Skylar, an indie clean fragrance brand, is getting into the perfume subscription game to acquire new customers and incentivize current ones to engage more with the brand.
The new subscription called the Skylar Scent Club debuts on April 1. It includes a monthly limited-edition fragrance in a 10-milliliter bottle, 10 percent off the brand’s six full-size products (which sell for $78 each) and access to a forthcoming roster of meet-ups and events. The scent club is the first use of capital from the brand’s $8 million Series A funding round in February, according to Cat Chen, founder and CEO of Skylar. She declined to disclose company sales figures. Chen said she believes the new service will be an enticing product for existing customers and will also serve as a bottom-funnel driver to reach new shoppers.
“To me, the scent club is something we would love for [existing] customers to add on [to their purchase],” she said. “It creates an additional option, and I imagine some customers will have a signature scent and then want newness.”

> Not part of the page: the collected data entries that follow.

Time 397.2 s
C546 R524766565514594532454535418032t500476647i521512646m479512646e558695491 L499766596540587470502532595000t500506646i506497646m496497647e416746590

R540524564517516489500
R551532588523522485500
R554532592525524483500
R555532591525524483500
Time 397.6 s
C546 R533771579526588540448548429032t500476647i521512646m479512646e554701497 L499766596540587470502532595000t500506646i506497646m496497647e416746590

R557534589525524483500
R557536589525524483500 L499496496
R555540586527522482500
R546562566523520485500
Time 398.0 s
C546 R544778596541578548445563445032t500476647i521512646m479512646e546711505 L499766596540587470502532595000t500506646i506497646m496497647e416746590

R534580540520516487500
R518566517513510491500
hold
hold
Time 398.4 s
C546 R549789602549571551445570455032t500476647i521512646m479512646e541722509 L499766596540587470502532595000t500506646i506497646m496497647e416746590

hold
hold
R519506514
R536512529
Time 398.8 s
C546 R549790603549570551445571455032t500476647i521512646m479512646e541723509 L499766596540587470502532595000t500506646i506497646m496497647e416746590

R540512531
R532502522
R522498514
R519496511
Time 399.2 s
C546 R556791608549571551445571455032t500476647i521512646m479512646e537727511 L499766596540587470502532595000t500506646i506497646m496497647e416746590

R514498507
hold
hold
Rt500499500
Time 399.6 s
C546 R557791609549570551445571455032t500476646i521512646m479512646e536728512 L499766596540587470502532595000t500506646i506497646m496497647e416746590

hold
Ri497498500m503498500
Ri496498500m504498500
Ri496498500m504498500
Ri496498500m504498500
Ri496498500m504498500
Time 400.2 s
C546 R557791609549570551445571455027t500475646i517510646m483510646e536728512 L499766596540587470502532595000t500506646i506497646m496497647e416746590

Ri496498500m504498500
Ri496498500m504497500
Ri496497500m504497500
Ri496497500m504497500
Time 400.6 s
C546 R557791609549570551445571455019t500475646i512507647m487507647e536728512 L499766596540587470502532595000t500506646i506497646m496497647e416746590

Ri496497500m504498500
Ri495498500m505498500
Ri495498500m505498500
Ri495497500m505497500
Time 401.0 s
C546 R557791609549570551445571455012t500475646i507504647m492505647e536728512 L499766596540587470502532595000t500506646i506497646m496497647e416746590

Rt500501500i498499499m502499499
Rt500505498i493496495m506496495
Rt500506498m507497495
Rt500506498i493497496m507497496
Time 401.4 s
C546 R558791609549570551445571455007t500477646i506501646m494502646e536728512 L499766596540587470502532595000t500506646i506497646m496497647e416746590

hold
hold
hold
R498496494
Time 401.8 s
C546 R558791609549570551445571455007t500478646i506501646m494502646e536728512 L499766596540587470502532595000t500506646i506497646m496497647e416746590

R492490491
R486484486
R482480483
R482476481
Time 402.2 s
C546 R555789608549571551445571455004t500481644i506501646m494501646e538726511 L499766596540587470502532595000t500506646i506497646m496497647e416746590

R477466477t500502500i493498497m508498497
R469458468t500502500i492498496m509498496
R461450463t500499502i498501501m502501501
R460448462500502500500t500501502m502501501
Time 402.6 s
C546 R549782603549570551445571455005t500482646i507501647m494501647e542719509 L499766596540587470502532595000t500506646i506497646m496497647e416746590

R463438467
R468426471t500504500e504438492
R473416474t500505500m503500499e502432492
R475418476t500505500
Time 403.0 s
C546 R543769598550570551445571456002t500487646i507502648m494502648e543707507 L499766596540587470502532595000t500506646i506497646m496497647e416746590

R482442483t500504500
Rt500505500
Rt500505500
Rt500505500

Skylar has been taking pre-launch email sign-ups from VIP customers since March 15 and from the general public since March 19. The price for the subscription will be $20, which is $9 less than the 10-milliliter travel rollerballs it currently sells on its site, which are priced $29. The less expensive price for the subscription is not only because most people expect value from such a service but also because the assumption is that most subscribers will purchase additional full-size fragrances, said Chen; though the company will earn slimmer margins on the subscription, it will drive people to make more purchases.
“The frequency of purchase is another reason this [subscription] will work better than the ad hoc purchase,” said Chen. “If customers subscribe, they’ll likely [purchase] more fragrances each year. We are paying a cost to acquire each customer, but if they love us, then the economics, in the long run, will work.”
Skylar is moving beyond samples and toward events as a means to engage customers within its subscriptions. The first event will likely be held between June and August in Los Angeles, Chen said, but the goal is to ultimately have monthly Scent Club meet-ups in every state by 2020. To scale this, the brand expects to tap into both its paid and unpaid influencer pool and VIP customers who would host the meetups, said Chen.
Skylar is not the only fragrance brand working toward an engaged audience and certainly not the only business offering perfume subscriptions. Scentbird, which launched in 2014, has built a base of over 257,000 customers who subscribe monthly and has expanded into makeup and skin care. It has also done pop-ups to meet its customers. Indie fragrance brand Pinrose launched a “Starter Witch Kit” to engage more deeply with its shoppers.
According to Chen, Skylar conducted consumer studies, focus groups and testing, and found that over 65 percent of its customers are “constantly” looking for new scents, regardless of what they have. As a result, she doesn’t expect an overlap of competition.
“Fragrance and beauty, in general, are not winner-takes-all environments,” she said. “What we are really finding is that we aren’t competing against other natural or online fragrance companies. We are pulling from the traditional [in-store] fragrance buyer.”